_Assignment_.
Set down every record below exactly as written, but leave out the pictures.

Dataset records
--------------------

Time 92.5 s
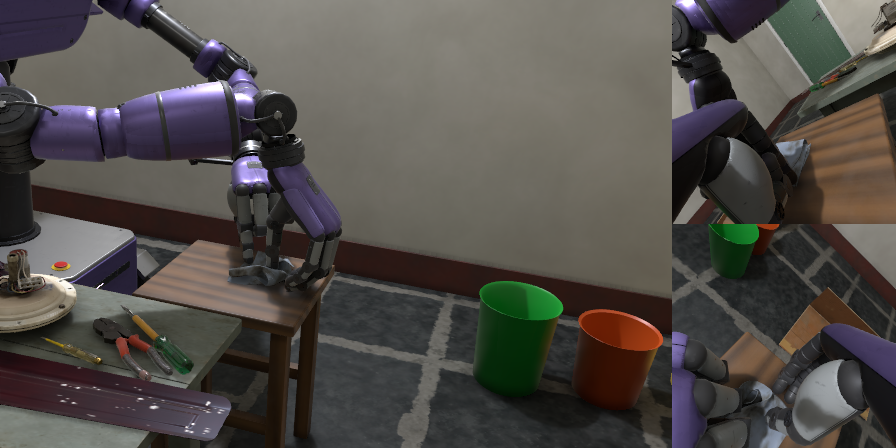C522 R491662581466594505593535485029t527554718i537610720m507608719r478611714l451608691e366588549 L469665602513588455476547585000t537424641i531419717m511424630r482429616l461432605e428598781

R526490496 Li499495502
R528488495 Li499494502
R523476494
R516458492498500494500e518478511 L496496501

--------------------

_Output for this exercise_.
Time 92.5 s
C522 R491662581466594505593535485029t527554718i537610720m507608719r478611714l451608691e366588549 L469665602513588455476547585000t537424641i531419717m511424630r482429616l461432605e428598781

R526490496 Li499495502
R528488495 Li499494502
R523476494
R516458492498500494500e518478511 L496496501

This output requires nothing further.